On Monday eve, I noticed the hair directly above Frieda's eyes was thinning, which gave me cause for concern, so I emailed the foster department to request an appointment with the doctor. I brought them in for their appointment Tuesday, and by the then, the thin parts on Frieda were now bald and expanding.
I left the kittens in vet treatment, and went down to the foster room to wait. Within a few minutes, the vet tech came into the room and said "It's not good, Doc will be here in a moment to talk to you."
And it wasn't good.
They have ringworm. Which isn't life-threating, but it's hard on wee kittens, and it's a monster to deal with. It requires a long quarantine period that can mean anywhere from two to six months of confinement for the kittens during their treatment. It requires being very careful, and keeping things very clean - it's a fungus, and spores can travel. During the quarantine period you treat, test, re-treat and retest until there’s no sign of it.
At this time, calls were being made, but we didn't have a plan in place for the kittens, so I brought them home and put them back in the basement. I ran to the store to get bleach, gloves, and a few other cleaning supplies. When I returned, I fed them, tucked them into their carrier, stripped all the linens from the cage, then started a load blankets and towels in the washer. I scrubbed down their cage with bleach water, and wiped down all surrounding surfaces and the floor.
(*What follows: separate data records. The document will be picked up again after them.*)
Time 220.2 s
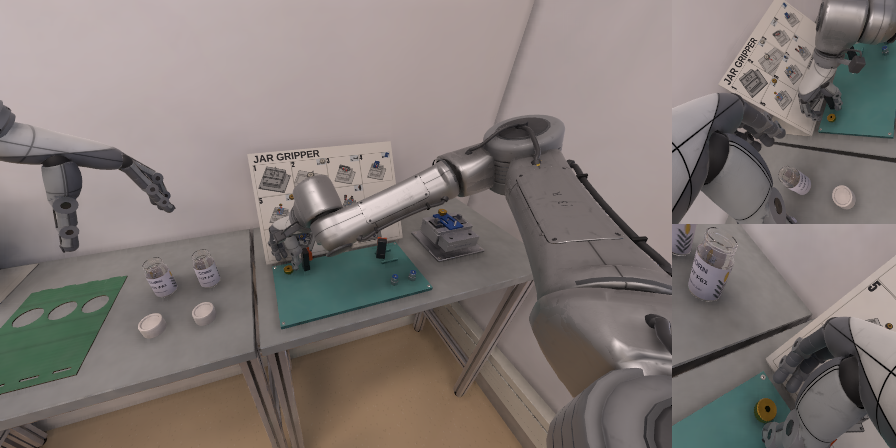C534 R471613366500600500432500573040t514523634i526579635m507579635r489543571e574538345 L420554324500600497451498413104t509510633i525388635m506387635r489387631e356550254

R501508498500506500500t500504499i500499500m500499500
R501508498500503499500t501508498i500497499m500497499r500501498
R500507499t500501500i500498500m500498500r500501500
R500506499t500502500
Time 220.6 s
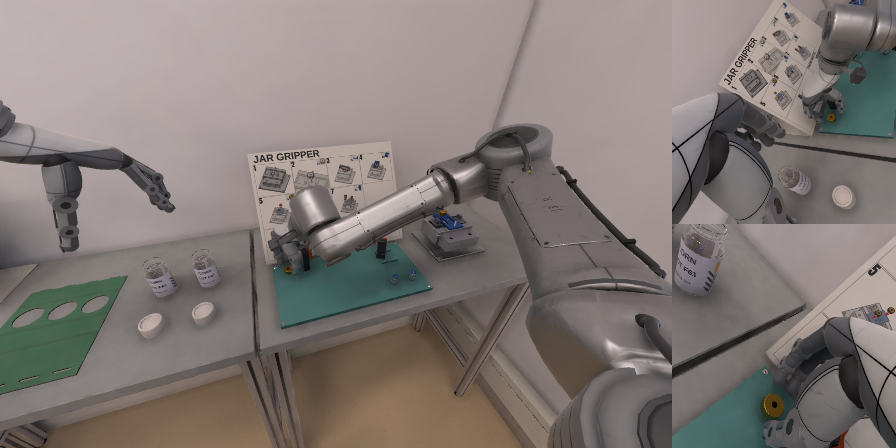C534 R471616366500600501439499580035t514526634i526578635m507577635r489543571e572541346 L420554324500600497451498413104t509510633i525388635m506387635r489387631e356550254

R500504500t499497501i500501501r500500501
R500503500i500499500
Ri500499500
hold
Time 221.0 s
Once the cage was dry, I added fresh blankets and returned them to their quarters.
I wasn’t sure was what going to happen next, but as heart-crushing as it was, I knew they couldn't remain here with us. I couldn’t risk exposing the girls, and we're not set up here with a space that can comfortably hold them for the length of time they would need to be quarantined. We don't have a room, we have a wire kennel in the corner of a big, open basement. And this kills me, you have no idea how much this kills me, but we had to find them a place outside of our home where they could be treated and recover. Thankfully, there is a foster mom who has taken such kittens before, and currently has a pair she is treating, so she agreed to take in our Lumpkins. I’m so, so very grateful she’s willing to do this. I know it’s not an easy task and it requires much work and huge dedication.
Yesterday afternoon I packed up the Lumpkins and took back them to the shelter. Their new mom will be picking them up today.
You put your heart at risk when fostering. I know this, and I’ve prepared for this. Mine is strong enough to weather the usual goodbyes and gold medal ceremonies, but having to hand over these three wee beauties, before they’re done at our finishing school, is breaking my heart right now. There have been many tears in the past 48 hours. I've cursed even more than I cried. I know this is what they need, this is what is best, and they'll be fine, but I feel so horrible that I can't see them through this on my own.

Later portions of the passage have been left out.